No. It’s not, in general, possible to do that. Consider the case of three letters, A, B and C, which occur equally, and you want to put them in a two-tile Scrabble game. You can’t. The errors get smaller as you get more tiles, but they don’t go away. It’s the same problem faced by electoral systems that use proportional representation: you have to agree on an algorithm before you start or else you’ll end up in an impossible situation – if the vote is 60/40, and there are four seats, do you split them 50/50, or 75/25? But you can get it near enough for Scrabble.

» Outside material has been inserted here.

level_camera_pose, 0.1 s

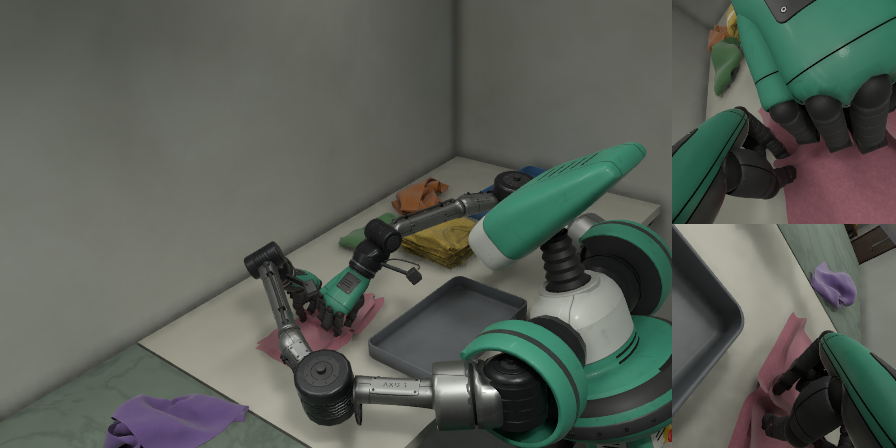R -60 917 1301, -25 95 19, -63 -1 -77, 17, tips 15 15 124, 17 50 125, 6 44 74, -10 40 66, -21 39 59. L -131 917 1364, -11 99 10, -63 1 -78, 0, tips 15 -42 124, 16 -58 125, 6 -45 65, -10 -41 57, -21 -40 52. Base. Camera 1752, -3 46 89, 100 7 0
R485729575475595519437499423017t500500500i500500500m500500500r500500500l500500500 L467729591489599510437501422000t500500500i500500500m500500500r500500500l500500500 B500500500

Is that a good idea, though? After all, while the word “at” appears a lot in newspapers, it only comes up once in the Scrabble dictionary. And in fact, these things don’t correlate well at all: there are 5 times more Zs in CSW12 than English, 13 times as many Js, and 7 times as many Ks and Bs; whereas English has 15 times as many Es as CSW12, and 13 times as many Is. Should we be playing with a tile bag containing 10 Ses, 8 Cs and 8 Ps – but only 4 Es? It sounds unthinkable, although at least you’d be less likely to get a rack full of Old McDonald lyrics.

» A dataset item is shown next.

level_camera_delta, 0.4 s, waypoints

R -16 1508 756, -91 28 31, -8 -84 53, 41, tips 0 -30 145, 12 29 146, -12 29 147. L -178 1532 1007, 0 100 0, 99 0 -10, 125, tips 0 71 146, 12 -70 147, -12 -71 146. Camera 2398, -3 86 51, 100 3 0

Alternative letter distributions, based on CSW12, normal English, and the current Scrabble bag:

CSW12 English Scrabble
A 6 7 9
B 5 2 2
C 8 3 2
D 6 4 4
E 4 11 12
F 4 2 2
G 3 2 3
H 4 6 2
I 3 6 9
J 1 1 1
K 2 1 1
L 3 4 4
M 5 3 2
N 2 6 6
O 3 7 8
P 8 2 2
Q 1 1 1
R 5 6 6
S 10 6 4
T 5 8 6
U 3 3 4
V 2 1 2
W 2 2 2
X 1 1 1
Y 1 2 2
Z 1 1 1
Blank 2 2 2

Of course, players don’t know all 270,163 words in CSW12, and it’s likely that the obscurity of many of them will shift the letter distribution back towards that of normal English. In that respect, the ideal bag of tiles probably depends to some extent on the skill of the players. In the hardcore CSW12 bag, there are 19 vowels rather than 42, so it would change the game a lot.

This would probably also require different scores for each letter: X and Y currently score 8 and 4 respectively, but both are rarer in CSW12 than Z or Q which score 10. You get 1 for an N, but it’s rarer than G and D (2 each), B, M, P and C (3 each), and H and F (4 each). Thing is, scaling between 0 and 10, then rounding up, this is the closest fit you can get:

CSW12 English Scrabble
A 1 1 1
B 1 1 3
C 1 1 3
D 1 1 2
E 1 1 1
F 1 1 4
G 1 1 2
H 1 1 4
I 1 1 1
J 2 5 8
K 1 1 5
L 1 1 1
M 1 1 3
N 1 1 1
O 1 1 1
P 1 1 3
Q 3 8 10
R 1 1 1
S 1 1 1
T 1 1 1
U 1 1 1
V 1 1 4
W 1 1 4
X 10 5 8
Y 4 1 4
Z 3 10 10
Blank 0 0 0

I think that looks a bit boring, to be honest. I think the game will be more fun if the scores are more varied. Maybe some kind of gamma function would help increase the contrast on the low scores and reduce the power of X. Still, though, I’d like to have a game with the alternative distribution and see if it works at all. I feel sure it can’t, with so few vowels, but then, maybe that’s just because I’m so used to the current, vowel-heavy version that I don’t use the vowel-light words much.

Of course, if we really wanted to optimise the game, we would invent a new set of words to play with that were designed to be fun rather than similar to English. But that would be taking things a bit far, don’t you think?